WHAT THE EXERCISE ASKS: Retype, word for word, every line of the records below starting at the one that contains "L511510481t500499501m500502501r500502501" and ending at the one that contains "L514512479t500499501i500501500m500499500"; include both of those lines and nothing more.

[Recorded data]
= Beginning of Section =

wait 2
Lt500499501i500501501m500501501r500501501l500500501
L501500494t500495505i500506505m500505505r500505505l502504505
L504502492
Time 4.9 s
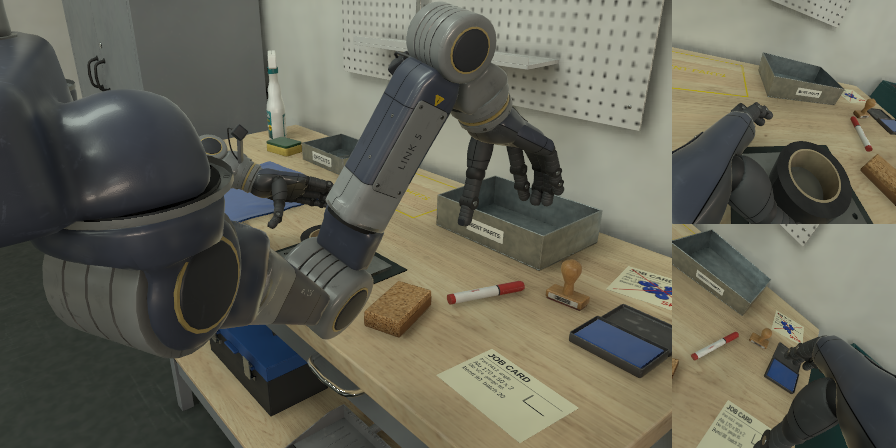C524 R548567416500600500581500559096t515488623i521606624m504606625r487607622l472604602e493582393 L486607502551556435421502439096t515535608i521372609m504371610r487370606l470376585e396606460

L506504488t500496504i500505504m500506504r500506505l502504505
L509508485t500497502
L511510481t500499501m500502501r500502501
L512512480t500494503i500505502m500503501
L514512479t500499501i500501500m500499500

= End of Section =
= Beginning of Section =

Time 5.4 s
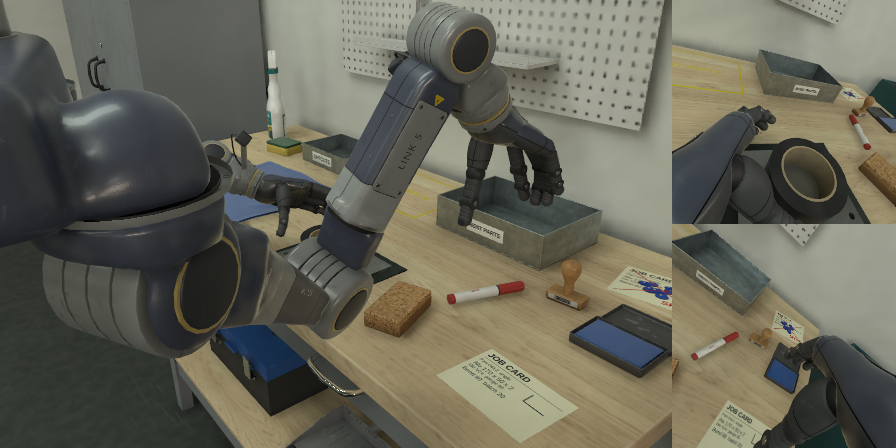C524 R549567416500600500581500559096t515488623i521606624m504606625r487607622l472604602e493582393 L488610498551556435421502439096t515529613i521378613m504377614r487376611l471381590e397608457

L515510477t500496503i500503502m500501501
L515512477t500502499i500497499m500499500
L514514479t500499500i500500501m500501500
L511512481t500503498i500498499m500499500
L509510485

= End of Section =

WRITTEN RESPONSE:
L511510481t500499501m500502501r500502501
L512512480t500494503i500505502m500503501
L514512479t500499501i500501500m500499500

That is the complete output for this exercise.